De nouvelles recherches de l’Université de Pennsylvanie suggèrent que les appareils à bruit rose largement utilisés, commercialisés comme somnifères, pourraient en fait réduire le sommeil réparateur, en particulier le sommeil paradoxal. Bien que beaucoup comptent sur ces appareils pour masquer les sons perturbateurs, l’étude révèle qu’ils peuvent être contre-productifs, les bouchons d’oreilles s’avérant une solution plus efficace pour bloquer le bruit.

L’impact inattendu sur le sommeil paradoxal

Les chercheurs ont surveillé 25 adultes en bonne santé dans un laboratoire du sommeil contrôlé, les exposant à diverses conditions : bruit des avions, bruit rose seul, bruit combiné et bruit lié au port de bouchons d’oreilles. Les résultats étaient frappants. Le bruit rose réduit considérablement le sommeil paradoxal, l’étape critique liée au rêve, à la consolidation de la mémoire et au traitement des émotions.

L’auteur principal Mathias Basner, professeur de psychiatrie, a expliqué cette surprise : “La réduction étonnamment forte du sommeil paradoxal due au bruit rose et la bonne efficacité des bouchons d’oreilles nous ont quelque peu surpris.” Les participants utilisant le bruit rose ont passé plus de temps éveillés, ont mis plus de temps à se rendormir et ont passé moins de temps en sommeil paradoxal. Cela est important car le sommeil paradoxal est de plus en plus considéré comme vital pour la santé du cerveau ; les perturbations peuvent même contribuer aux maladies neurodégénératives comme la maladie de Parkinson.

Pourquoi c’est important : la science du bruit et du sommeil

La popularité des machines à bruit rose est déconcertante compte tenu du manque de fondement scientifique solide. Depuis des années, Basner étudie les effets nocifs du bruit extérieur sur le sommeil. Découvrir que des millions de personnes introduisent volontairement une autre source de bruit dans leur chambre est un paradoxe.

Le bruit rose diffère du bruit blanc en réduisant les fréquences plus élevées, créant ainsi un son plus doux souvent comparé à la pluie ou aux vagues. Cependant, l’étude démontre que même cette alternative « plus douce » peut interférer avec les cycles naturels du sommeil.

Attention aux parents : le risque pour le développement du cerveau

Les effets peuvent être particulièrement préoccupants pour les enfants. Les nourrissons passent environ 50 % de leur sommeil en phase paradoxale, contre 20 % pour les adultes. La suppression de cette étape au cours du développement pourrait avoir des conséquences à long terme. Les chercheurs mettent en garde contre l’utilisation aveugle du bruit à large bande dans les crèches et les chambres des tout-petits.

L’essentiel : les bouchons d’oreilles peuvent être meilleurs

L’étude met en évidence une solution simple et négligée : les bouchons d’oreilles. Ils se sont révélés bien plus efficaces pour bloquer le bruit sans perturber la qualité du sommeil.
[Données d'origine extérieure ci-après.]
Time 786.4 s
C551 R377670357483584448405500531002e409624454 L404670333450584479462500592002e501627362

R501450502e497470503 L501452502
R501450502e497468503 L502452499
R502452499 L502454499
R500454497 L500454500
Basner reconnaît les limites de l’étude, notant que les effets à long terme restent inconnus. Cependant, la conclusion immédiate est claire : si vous avez du mal à dormir, pensez d’abord aux bouchons d’oreilles. Et si vous utilisez une machine sonore, gardez le volume bas : les experts recommandent environ 50 décibels pour les enfants et 60 pour les adultes. La tendance actuelle consistant à ajouter du bruit pour résoudre les problèmes de bruit pourrait faire plus de mal que de bien.